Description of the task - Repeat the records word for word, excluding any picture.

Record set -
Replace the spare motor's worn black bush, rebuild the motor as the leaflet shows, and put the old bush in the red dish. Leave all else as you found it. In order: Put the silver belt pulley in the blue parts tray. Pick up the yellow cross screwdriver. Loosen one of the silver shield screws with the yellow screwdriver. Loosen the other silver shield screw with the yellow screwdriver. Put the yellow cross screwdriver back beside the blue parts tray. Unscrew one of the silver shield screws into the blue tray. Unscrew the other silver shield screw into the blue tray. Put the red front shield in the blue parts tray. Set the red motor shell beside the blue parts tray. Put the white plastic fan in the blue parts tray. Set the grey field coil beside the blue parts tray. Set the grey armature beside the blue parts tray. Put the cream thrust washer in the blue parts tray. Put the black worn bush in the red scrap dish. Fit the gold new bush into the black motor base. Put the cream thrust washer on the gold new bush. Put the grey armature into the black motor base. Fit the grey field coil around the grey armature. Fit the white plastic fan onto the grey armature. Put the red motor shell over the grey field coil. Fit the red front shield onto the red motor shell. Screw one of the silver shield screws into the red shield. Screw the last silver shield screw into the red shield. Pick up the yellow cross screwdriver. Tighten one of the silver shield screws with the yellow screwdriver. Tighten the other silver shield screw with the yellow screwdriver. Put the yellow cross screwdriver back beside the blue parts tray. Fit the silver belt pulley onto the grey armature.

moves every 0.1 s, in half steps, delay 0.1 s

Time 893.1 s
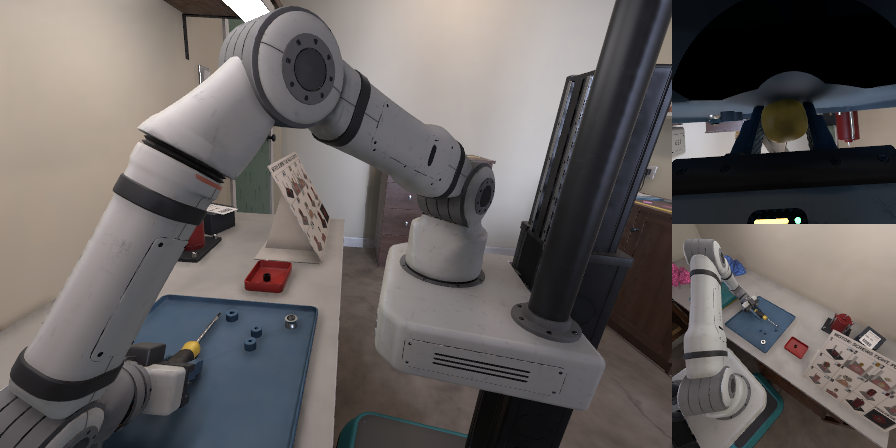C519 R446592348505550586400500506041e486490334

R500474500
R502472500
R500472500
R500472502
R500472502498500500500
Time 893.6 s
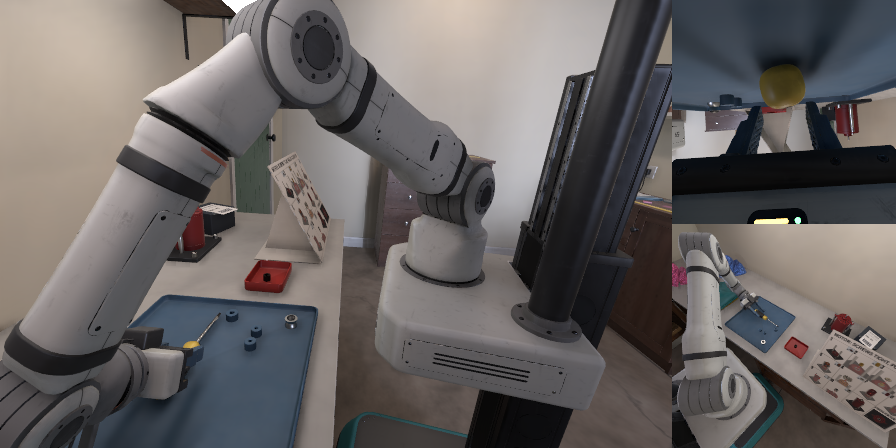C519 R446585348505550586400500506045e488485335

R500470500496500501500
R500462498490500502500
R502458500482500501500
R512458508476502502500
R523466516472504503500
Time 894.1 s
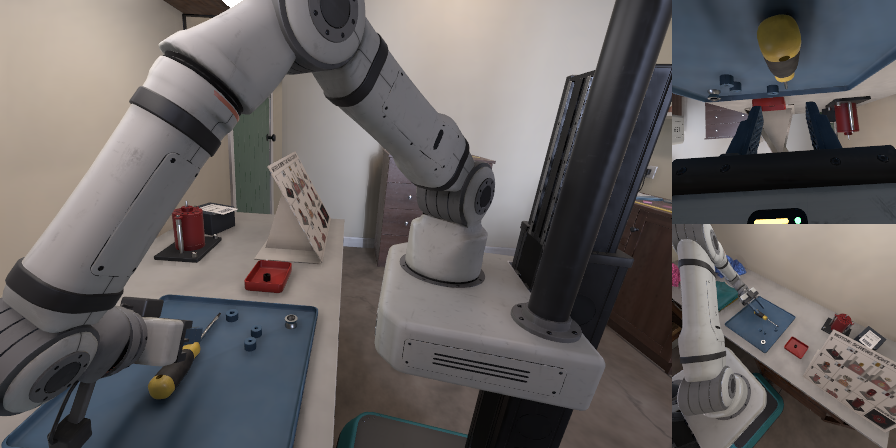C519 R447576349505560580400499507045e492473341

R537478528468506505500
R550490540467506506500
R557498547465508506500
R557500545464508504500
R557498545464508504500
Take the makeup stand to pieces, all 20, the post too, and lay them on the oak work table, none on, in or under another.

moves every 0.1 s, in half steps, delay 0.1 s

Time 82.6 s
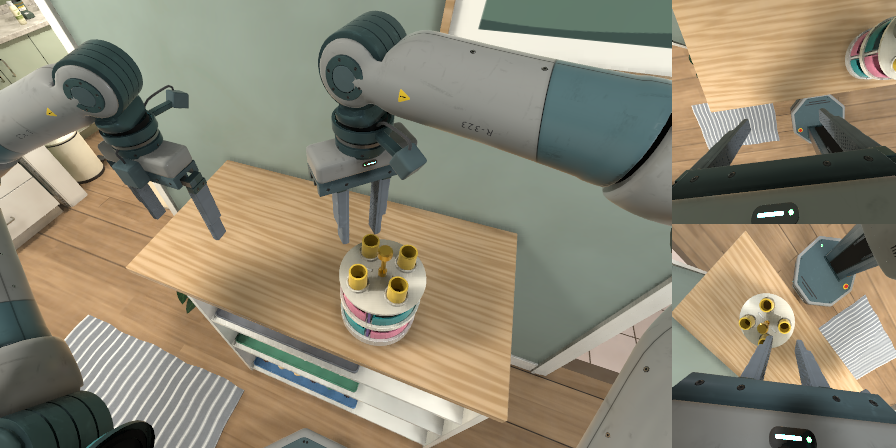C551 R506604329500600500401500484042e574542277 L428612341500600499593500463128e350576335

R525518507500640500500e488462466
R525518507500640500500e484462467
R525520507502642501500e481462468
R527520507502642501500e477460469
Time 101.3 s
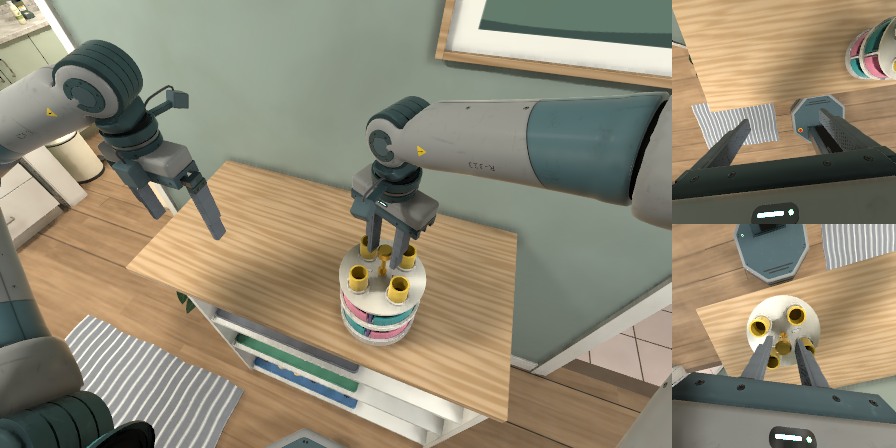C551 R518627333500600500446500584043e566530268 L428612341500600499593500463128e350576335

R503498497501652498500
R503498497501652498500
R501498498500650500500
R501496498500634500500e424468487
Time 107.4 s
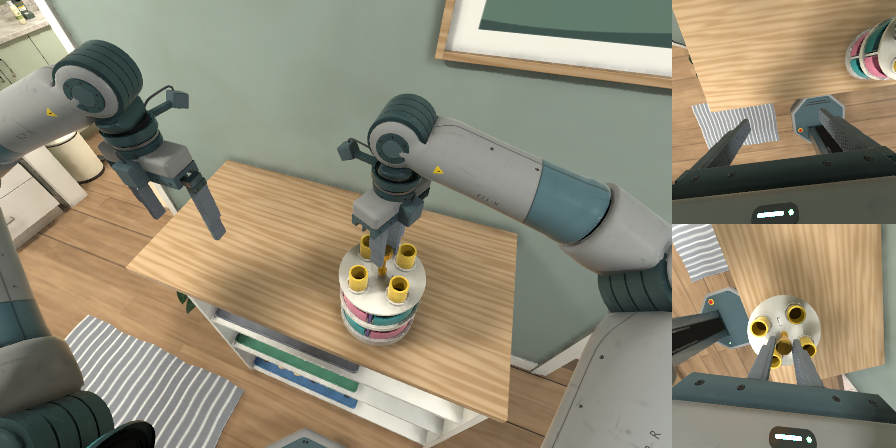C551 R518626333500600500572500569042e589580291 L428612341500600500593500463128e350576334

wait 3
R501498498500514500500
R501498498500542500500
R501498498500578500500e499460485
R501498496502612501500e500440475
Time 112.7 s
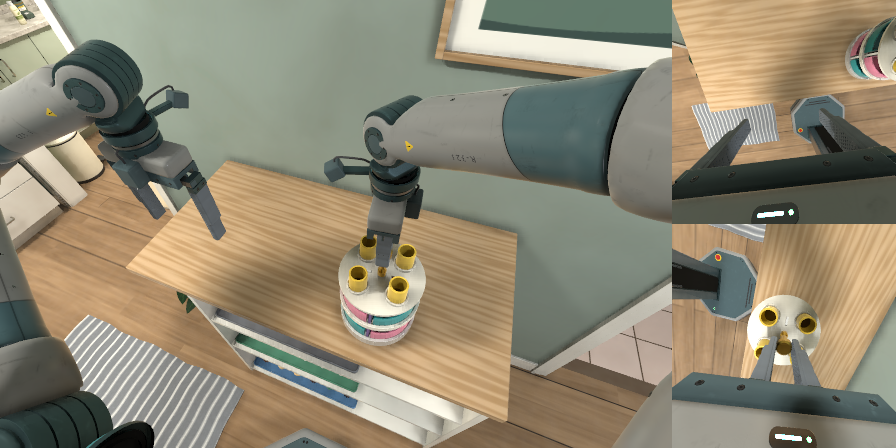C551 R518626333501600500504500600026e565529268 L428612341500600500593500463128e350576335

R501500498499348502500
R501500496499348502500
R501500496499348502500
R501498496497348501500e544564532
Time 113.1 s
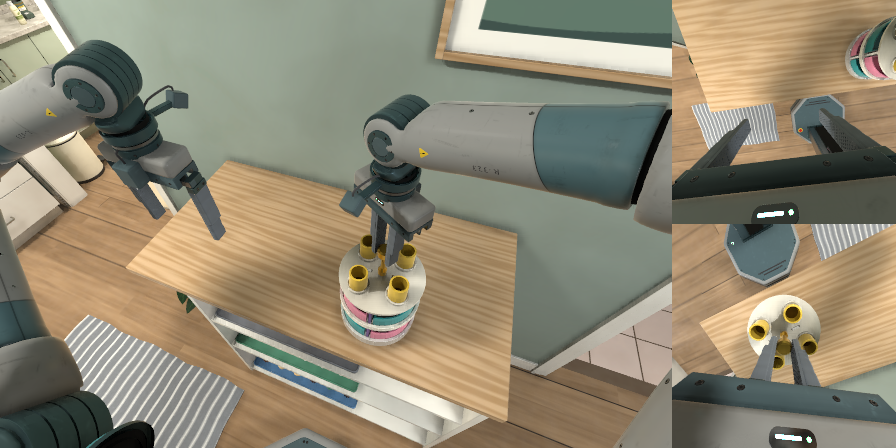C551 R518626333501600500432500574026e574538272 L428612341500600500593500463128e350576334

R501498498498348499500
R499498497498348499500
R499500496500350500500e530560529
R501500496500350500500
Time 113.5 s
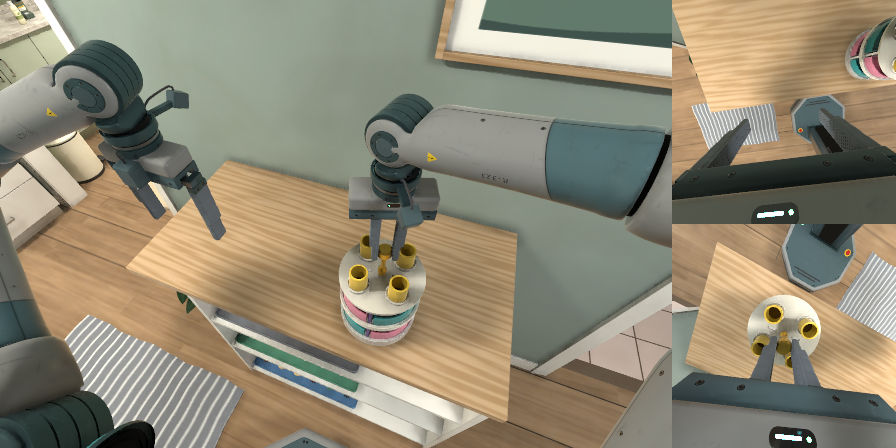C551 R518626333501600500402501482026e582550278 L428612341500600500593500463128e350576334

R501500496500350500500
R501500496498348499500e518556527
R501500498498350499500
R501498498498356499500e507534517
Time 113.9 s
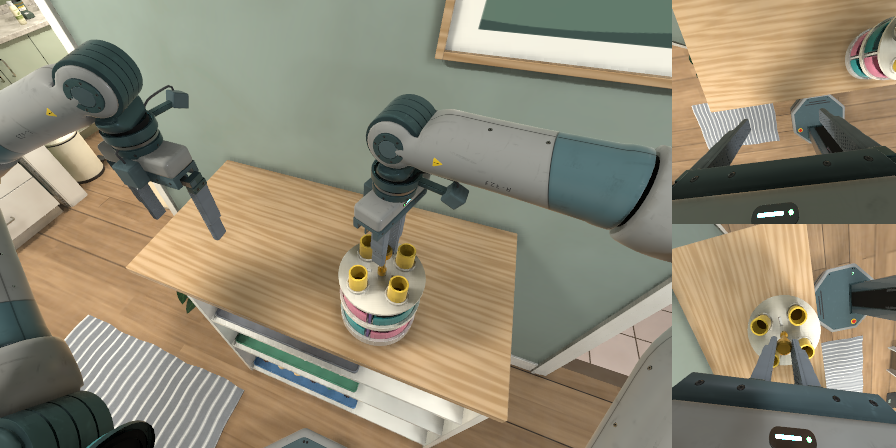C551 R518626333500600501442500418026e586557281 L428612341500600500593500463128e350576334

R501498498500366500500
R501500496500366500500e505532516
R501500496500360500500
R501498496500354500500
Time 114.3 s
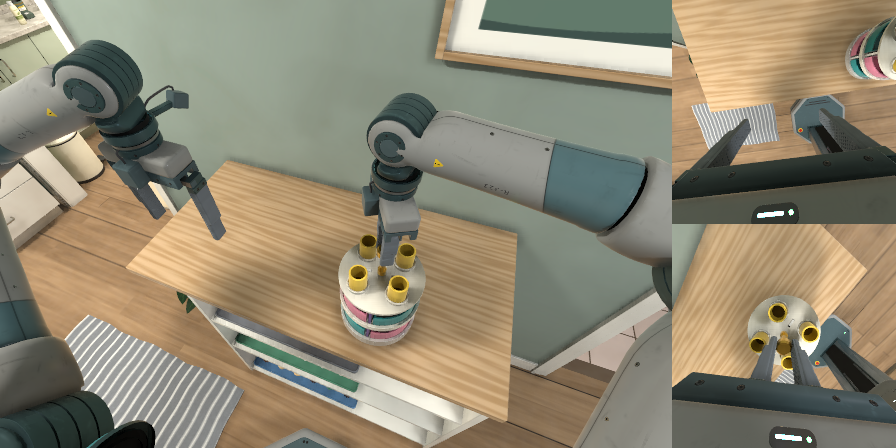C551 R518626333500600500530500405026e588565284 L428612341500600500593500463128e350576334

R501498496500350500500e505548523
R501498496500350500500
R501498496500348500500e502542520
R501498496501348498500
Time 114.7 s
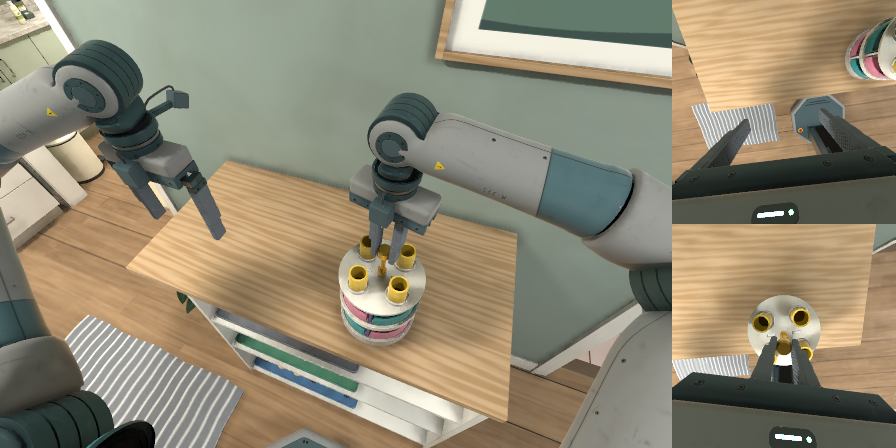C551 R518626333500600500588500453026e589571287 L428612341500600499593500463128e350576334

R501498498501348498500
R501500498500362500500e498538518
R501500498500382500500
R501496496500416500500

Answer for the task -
Replace the spare motor's worn black bush, rebuild the motor as the leaflet shows, and put the old bush in the red dish. Leave all else as you found it. In order: Put the silver belt pulley in the blue parts tray. Pick up the yellow cross screwdriver. Loosen one of the silver shield screws with the yellow screwdriver. Loosen the other silver shield screw with the yellow screwdriver. Put the yellow cross screwdriver back beside the blue parts tray. Unscrew one of the silver shield screws into the blue tray. Unscrew the other silver shield screw into the blue tray. Put the red front shield in the blue parts tray. Set the red motor shell beside the blue parts tray. Put the white plastic fan in the blue parts tray. Set the grey field coil beside the blue parts tray. Set the grey armature beside the blue parts tray. Put the cream thrust washer in the blue parts tray. Put the black worn bush in the red scrap dish. Fit the gold new bush into the black motor base. Put the cream thrust washer on the gold new bush. Put the grey armature into the black motor base. Fit the grey field coil around the grey armature. Fit the white plastic fan onto the grey armature. Put the red motor shell over the grey field coil. Fit the red front shield onto the red motor shell. Screw one of the silver shield screws into the red shield. Screw the last silver shield screw into the red shield. Pick up the yellow cross screwdriver. Tighten one of the silver shield screws with the yellow screwdriver. Tighten the other silver shield screw with the yellow screwdriver. Put the yellow cross screwdriver back beside the blue parts tray. Fit the silver belt pulley onto the grey armature.

moves every 0.1 s, in half steps, delay 0.1 s

Time 893.1 s
C519 R446592348505550586400500506041e486490334

R500474500
R502472500
R500472500
R500472502
R500472502498500500500
Time 893.6 s
C519 R446585348505550586400500506045e488485335

R500470500496500501500
R500462498490500502500
R502458500482500501500
R512458508476502502500
R523466516472504503500
Time 894.1 s
C519 R447576349505560580400499507045e492473341

R537478528468506505500
R550490540467506506500
R557498547465508506500
R557500545464508504500
R557498545464508504500
Take the makeup stand to pieces, all 20, the post too, and lay them on the oak work table, none on, in or under another.

moves every 0.1 s, in half steps, delay 0.1 s

Time 82.6 s
C551 R506604329500600500401500484042e574542277 L428612341500600499593500463128e350576335

R525518507500640500500e488462466
R525518507500640500500e484462467
R525520507502642501500e481462468
R527520507502642501500e477460469
Time 101.3 s
C551 R518627333500600500446500584043e566530268 L428612341500600499593500463128e350576335

R503498497501652498500
R503498497501652498500
R501498498500650500500
R501496498500634500500e424468487
Time 107.4 s
C551 R518626333500600500572500569042e589580291 L428612341500600500593500463128e350576334

wait 3
R501498498500514500500
R501498498500542500500
R501498498500578500500e499460485
R501498496502612501500e500440475
Time 112.7 s
C551 R518626333501600500504500600026e565529268 L428612341500600500593500463128e350576335

R501500498499348502500
R501500496499348502500
R501500496499348502500
R501498496497348501500e544564532
Time 113.1 s
C551 R518626333501600500432500574026e574538272 L428612341500600500593500463128e350576334

R501498498498348499500
R499498497498348499500
R499500496500350500500e530560529
R501500496500350500500
Time 113.5 s
C551 R518626333501600500402501482026e582550278 L428612341500600500593500463128e350576334

R501500496500350500500
R501500496498348499500e518556527
R501500498498350499500
R501498498498356499500e507534517
Time 113.9 s
C551 R518626333500600501442500418026e586557281 L428612341500600500593500463128e350576334

R501498498500366500500
R501500496500366500500e505532516
R501500496500360500500
R501498496500354500500
Time 114.3 s
C551 R518626333500600500530500405026e588565284 L428612341500600500593500463128e350576334

R501498496500350500500e505548523
R501498496500350500500
R501498496500348500500e502542520
R501498496501348498500
Time 114.7 s
C551 R518626333500600500588500453026e589571287 L428612341500600499593500463128e350576334

R501498498501348498500
R501500498500362500500e498538518
R501500498500382500500
R501496496500416500500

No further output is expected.